The DoD CC SRG in one paragraph
The DoD Cloud Computing Security Requirements Guide (CC SRG) is the DoD's overlay on top of FedRAMP. It defines Impact Levels 2 through 6 based on data sensitivity: IL2 for public-facing DoD data, IL4 for CUI, IL5 for mission-critical CUI and unclassified National Security Systems, and IL6 for SECRET-classified workloads. Each level adds DoD-specific requirements on top of the FedRAMP baseline — and the deltas are narrower technically than operationally. The assessment of intent is run by a DoD 3PAO; the authorization is issued by DISA as a Provisional Authorization that DoD components then adopt.
IL4 vs IL5 — what actually changes
The control-baseline delta from IL4 to IL5 is narrow. What changes is the evidence bar and the operational discipline behind the controls.
IL5 adds explicitly: - US-citizen operator verification — anyone with privileged access to the authorization boundary must be a US citizen. The HR-to-IdP integration evidence is the hard part, not the policy. - FIPS 140-validated cryptography at every boundary — not "FIPS-compliant," not "uses approved algorithms," but CMVP-validated modules on the active validation list. - Deeper supply-chain evidence — SBOMs, dependency provenance, update integrity, third-party assessment artifacts. - Stricter continuous monitoring — monthly cadence that withstands sustained assessor scrutiny over multiple review cycles.
IL5 assessments routinely extend by 30–60 days when any one of these is underestimated. We plan explicitly around each.
IL6 and the classified tier
IL6 sits above IL4 and IL5 on the CC SRG scale and covers SECRET-classified workloads. Running at IL6 requires classified-region infrastructure (AWS Secret Region, Azure Government Secret), personnel clearances, dedicated facility clearances, and a fundamentally different operational model from IL4/IL5.
Few commercial CSPs pursue IL6 directly; most get there through a progression from IL5 plus classified-customer pull. When IL6 is the target, the engagement is as much about the program security and classified-network integration as it is about cloud configuration — which is where our classified-networks practice and our cloud practice converge.
Who needs DoD CC SRG authorization?
Any cloud service provider with a DoD customer that handles DoD CUI (IL4), mission-critical CUI or unclassified NSS (IL5), or classified data (IL6). CSPs that start with a federal-civilian FedRAMP authorization often discover a DoD opportunity requires the CC SRG overlay — not a replacement for FedRAMP, an additional layer.

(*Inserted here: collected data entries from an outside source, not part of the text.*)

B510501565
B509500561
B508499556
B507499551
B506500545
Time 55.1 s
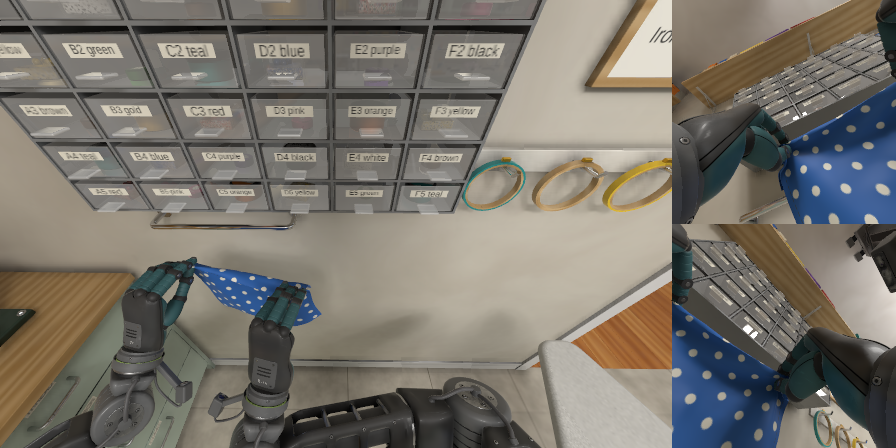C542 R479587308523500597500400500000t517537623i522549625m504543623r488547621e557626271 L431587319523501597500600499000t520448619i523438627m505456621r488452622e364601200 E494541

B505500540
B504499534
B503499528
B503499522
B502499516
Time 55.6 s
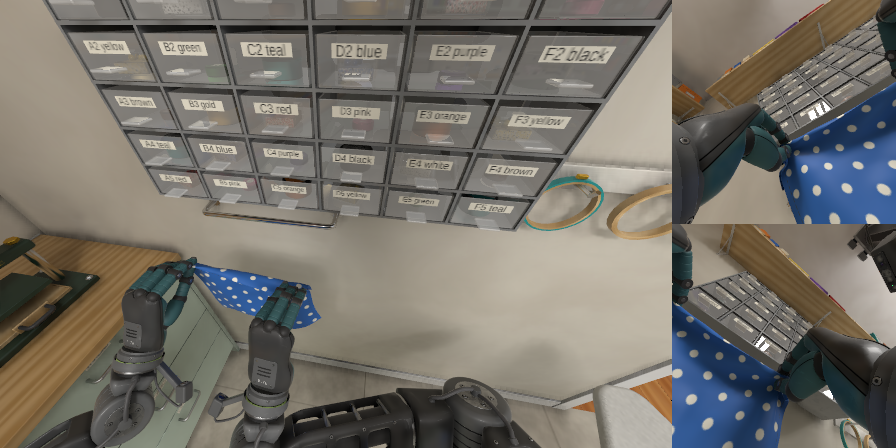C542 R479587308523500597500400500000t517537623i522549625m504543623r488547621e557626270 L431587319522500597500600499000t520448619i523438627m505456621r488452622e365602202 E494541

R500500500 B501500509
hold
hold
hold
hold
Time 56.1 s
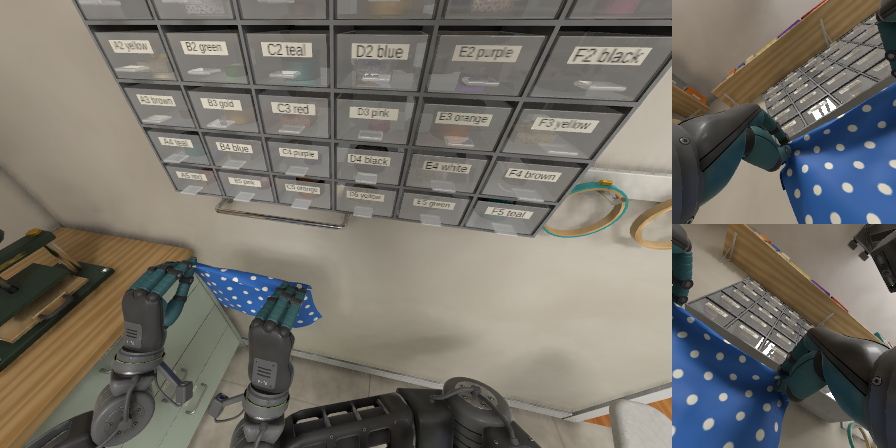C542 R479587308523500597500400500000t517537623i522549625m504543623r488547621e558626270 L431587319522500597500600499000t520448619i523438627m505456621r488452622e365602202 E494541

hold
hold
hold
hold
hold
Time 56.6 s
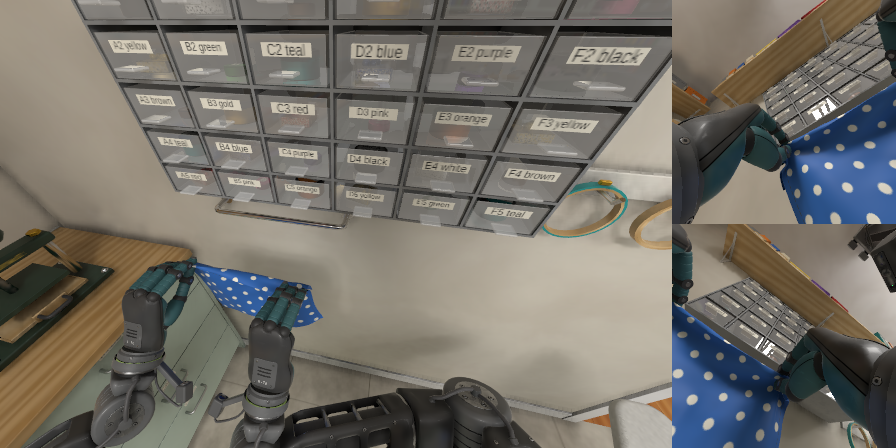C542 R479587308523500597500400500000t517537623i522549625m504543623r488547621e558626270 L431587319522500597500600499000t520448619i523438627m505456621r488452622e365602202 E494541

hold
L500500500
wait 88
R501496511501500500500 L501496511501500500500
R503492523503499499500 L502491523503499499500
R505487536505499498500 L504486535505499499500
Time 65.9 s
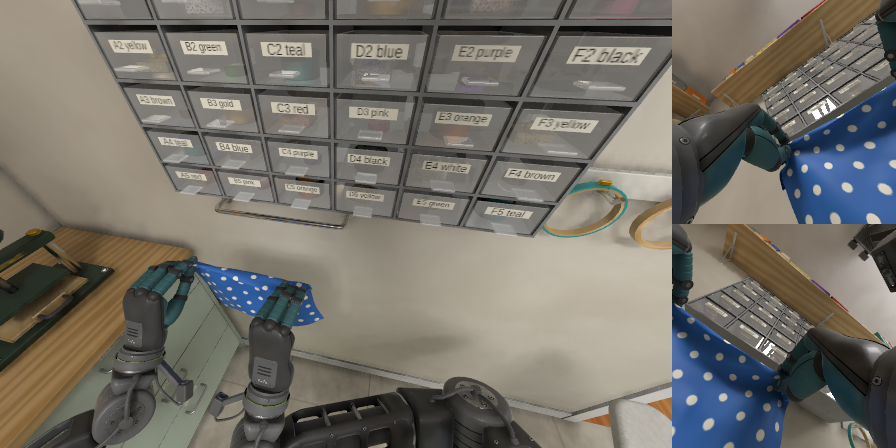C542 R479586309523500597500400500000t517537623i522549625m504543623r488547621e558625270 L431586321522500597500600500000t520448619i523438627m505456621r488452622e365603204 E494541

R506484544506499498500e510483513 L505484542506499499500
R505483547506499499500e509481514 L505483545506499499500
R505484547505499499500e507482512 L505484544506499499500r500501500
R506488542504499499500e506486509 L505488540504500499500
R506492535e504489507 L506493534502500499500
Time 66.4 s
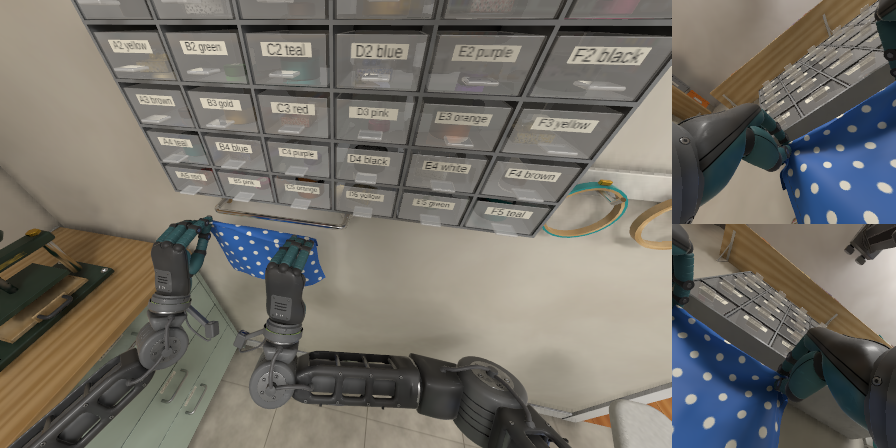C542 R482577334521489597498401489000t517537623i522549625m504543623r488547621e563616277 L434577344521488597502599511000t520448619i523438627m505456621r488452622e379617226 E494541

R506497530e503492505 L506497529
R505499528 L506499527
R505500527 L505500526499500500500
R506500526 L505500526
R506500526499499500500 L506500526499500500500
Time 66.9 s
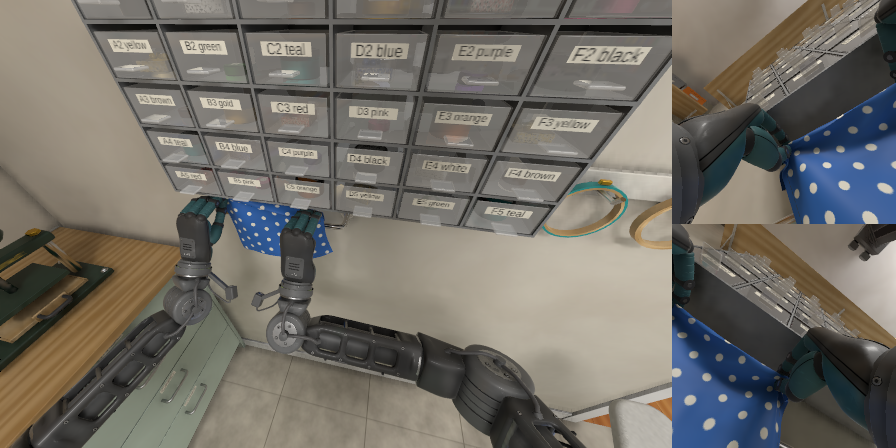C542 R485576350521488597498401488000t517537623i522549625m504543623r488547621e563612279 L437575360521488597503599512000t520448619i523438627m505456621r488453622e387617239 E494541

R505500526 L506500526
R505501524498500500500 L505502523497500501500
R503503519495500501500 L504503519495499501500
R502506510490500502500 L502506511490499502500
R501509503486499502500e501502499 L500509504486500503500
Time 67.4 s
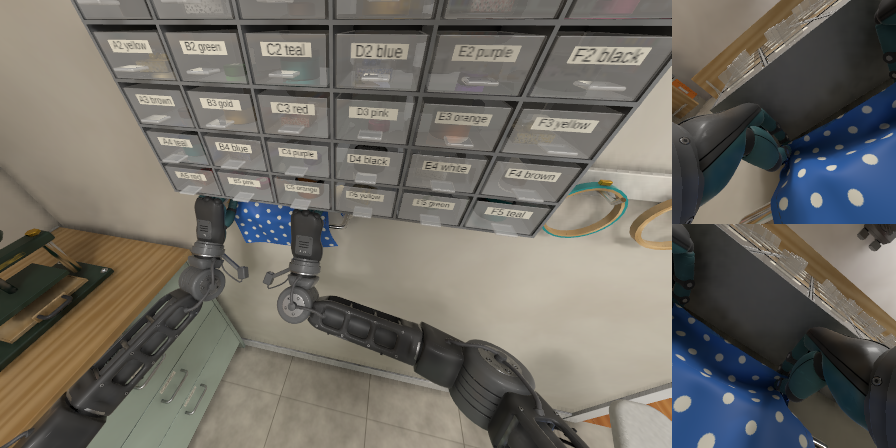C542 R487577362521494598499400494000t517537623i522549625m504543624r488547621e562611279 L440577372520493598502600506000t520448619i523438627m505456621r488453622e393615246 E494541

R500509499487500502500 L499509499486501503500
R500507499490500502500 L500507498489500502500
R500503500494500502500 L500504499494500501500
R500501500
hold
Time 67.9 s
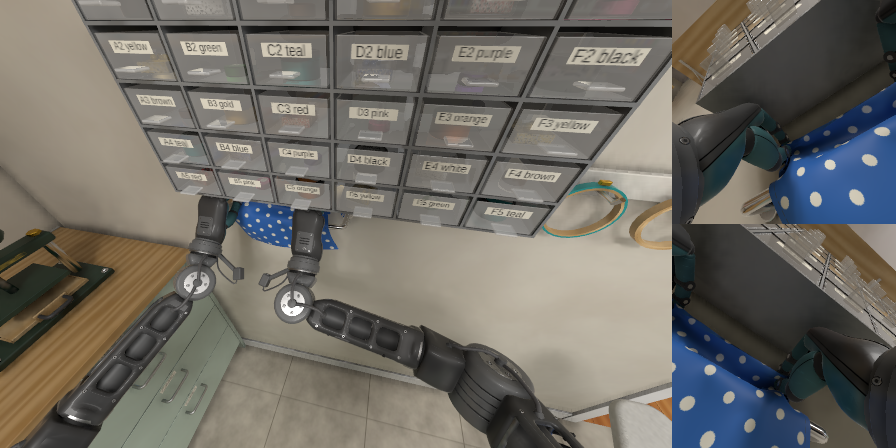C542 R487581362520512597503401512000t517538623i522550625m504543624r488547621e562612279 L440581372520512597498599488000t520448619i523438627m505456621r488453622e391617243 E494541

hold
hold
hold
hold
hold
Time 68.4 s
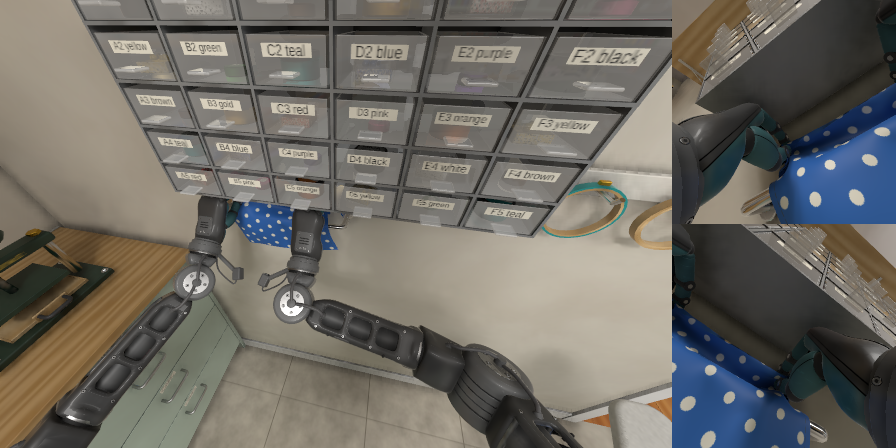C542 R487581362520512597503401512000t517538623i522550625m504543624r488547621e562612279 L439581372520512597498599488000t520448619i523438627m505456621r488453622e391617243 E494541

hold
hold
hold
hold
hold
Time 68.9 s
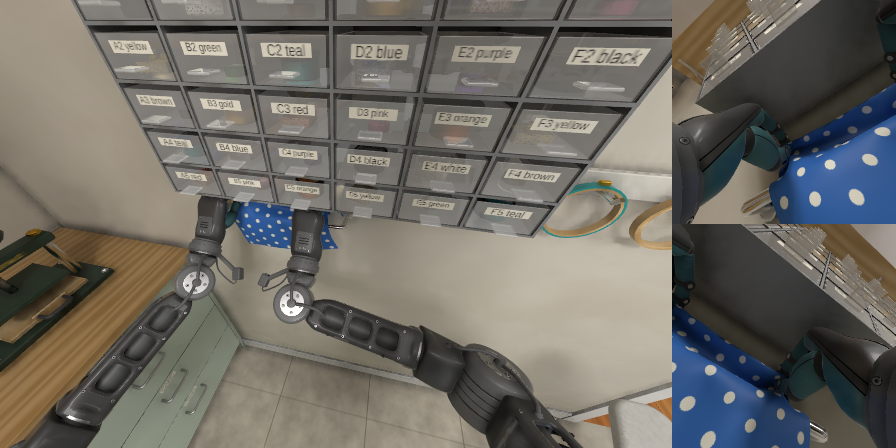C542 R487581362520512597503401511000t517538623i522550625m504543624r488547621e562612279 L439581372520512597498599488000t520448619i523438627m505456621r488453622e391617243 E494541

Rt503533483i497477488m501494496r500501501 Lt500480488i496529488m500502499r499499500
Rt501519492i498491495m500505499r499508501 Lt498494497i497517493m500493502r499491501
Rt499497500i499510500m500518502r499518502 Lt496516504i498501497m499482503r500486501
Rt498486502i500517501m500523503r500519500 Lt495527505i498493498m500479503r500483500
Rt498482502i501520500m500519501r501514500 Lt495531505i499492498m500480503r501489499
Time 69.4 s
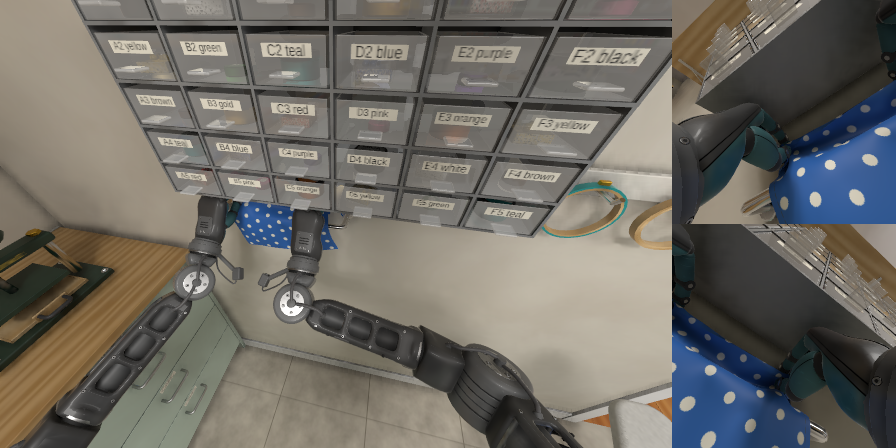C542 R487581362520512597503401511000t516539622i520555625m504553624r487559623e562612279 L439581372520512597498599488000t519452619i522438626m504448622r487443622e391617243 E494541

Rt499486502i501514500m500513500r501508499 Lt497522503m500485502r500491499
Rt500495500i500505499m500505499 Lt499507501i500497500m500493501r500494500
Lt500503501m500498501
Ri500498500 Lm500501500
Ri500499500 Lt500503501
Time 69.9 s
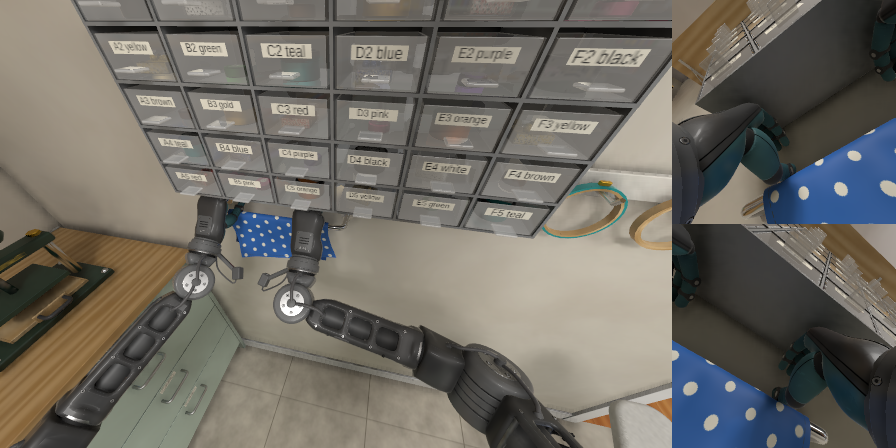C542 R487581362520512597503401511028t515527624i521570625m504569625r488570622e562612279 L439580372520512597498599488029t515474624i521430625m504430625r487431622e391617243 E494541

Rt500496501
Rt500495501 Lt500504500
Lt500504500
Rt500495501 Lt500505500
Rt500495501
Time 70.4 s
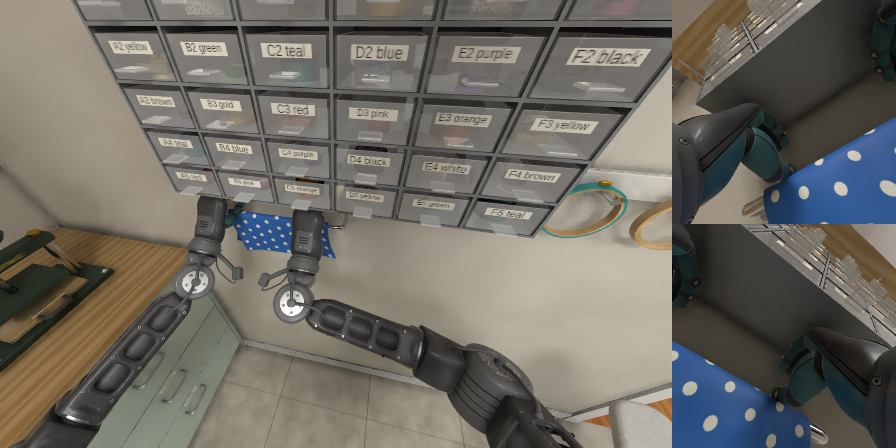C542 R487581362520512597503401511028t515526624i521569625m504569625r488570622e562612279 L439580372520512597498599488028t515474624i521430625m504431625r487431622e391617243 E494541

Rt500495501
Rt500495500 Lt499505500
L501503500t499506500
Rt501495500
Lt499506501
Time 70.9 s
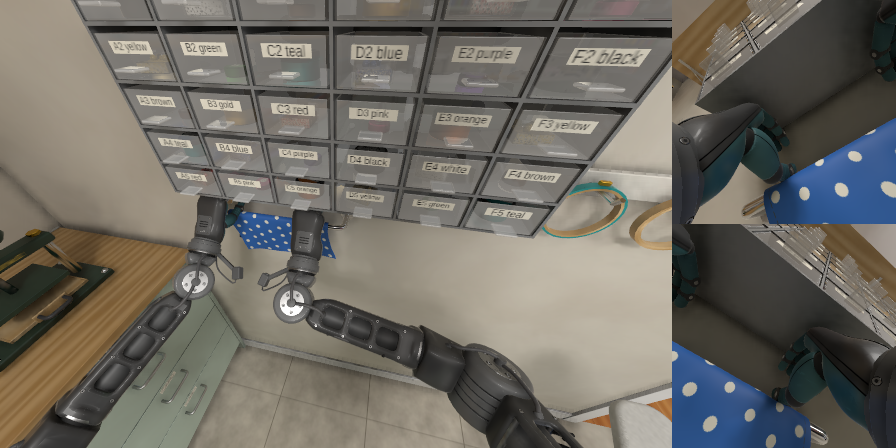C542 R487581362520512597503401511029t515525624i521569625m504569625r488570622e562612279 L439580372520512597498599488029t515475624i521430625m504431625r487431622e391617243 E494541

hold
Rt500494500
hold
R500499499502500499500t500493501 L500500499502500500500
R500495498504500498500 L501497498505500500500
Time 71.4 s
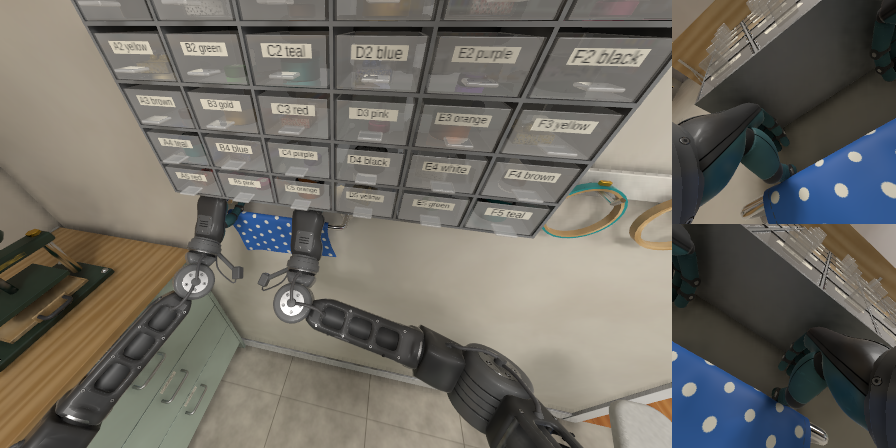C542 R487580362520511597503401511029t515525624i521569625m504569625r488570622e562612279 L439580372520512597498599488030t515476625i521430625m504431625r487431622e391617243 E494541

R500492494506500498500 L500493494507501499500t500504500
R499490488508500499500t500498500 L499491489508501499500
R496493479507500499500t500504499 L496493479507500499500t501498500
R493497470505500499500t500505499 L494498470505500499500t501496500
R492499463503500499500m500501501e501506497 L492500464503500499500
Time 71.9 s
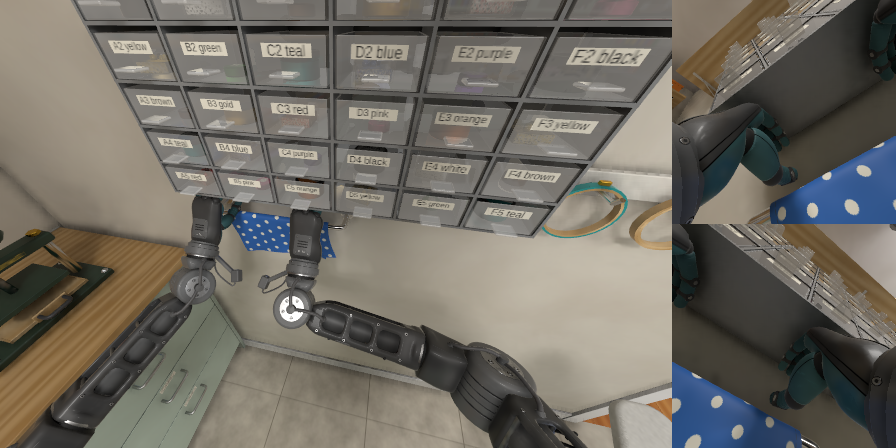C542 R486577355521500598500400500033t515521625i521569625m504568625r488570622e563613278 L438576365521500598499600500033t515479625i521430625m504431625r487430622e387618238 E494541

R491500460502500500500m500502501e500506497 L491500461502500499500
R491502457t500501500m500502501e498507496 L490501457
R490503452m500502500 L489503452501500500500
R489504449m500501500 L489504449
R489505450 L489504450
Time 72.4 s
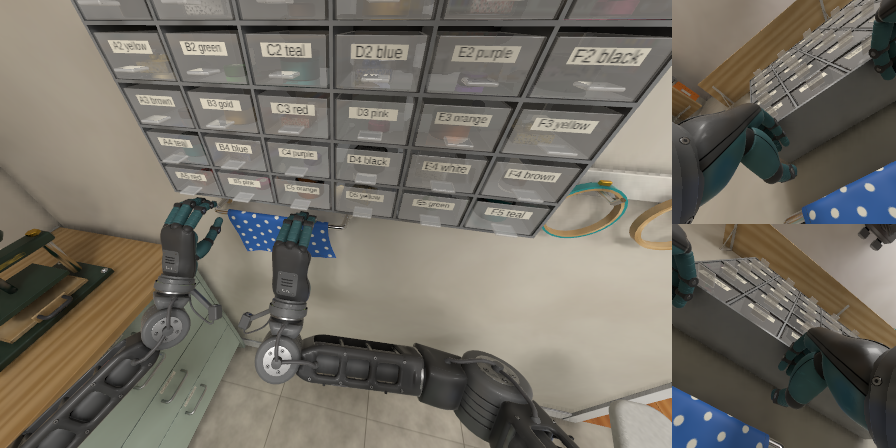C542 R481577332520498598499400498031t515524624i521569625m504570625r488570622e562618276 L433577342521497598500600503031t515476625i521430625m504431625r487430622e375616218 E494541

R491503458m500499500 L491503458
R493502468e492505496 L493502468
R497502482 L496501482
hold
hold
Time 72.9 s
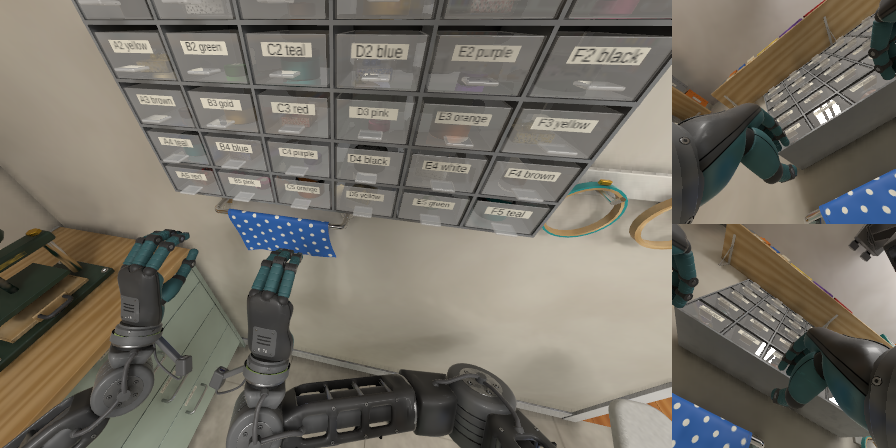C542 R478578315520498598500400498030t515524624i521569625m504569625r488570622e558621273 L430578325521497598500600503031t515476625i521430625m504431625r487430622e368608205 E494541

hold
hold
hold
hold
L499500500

Typical customer-driven triggers: a DoD program office expressing interest, a prime contractor flowing down a cloud-hosted CUI requirement, or a DoD component mandate to move a workload from an on-premise system to a cloud service.
Why Fortinetics for DoD IL authorizations
We understand the delta from FedRAMP. We have run CSPs from clean FedRAMP Moderate ATO to IL4 PA and from IL4 to IL5 repeatedly. The delta — US-citizen operators, FIPS 140 boundary discipline, DISA PA review cycle management — is where engagements slip. We plan around each specifically, not generically.
We work where commercial clouds end. Our classified-networks practice handles the IL5/IL6 boundary — the transition from commercial cloud infrastructure to the classified tier. Few compliance firms operate credibly at both ends of this spectrum.
Parallel framework execution. Many CSPs targeting IL4/IL5 also need CMMC Level 2 (as the contractor), FedRAMP Moderate or High (as the cloud service), and sometimes SOC 2 for commercial customers. Running these in parallel with shared controls and a shared evidence pipeline is the only way to keep the program costs manageable.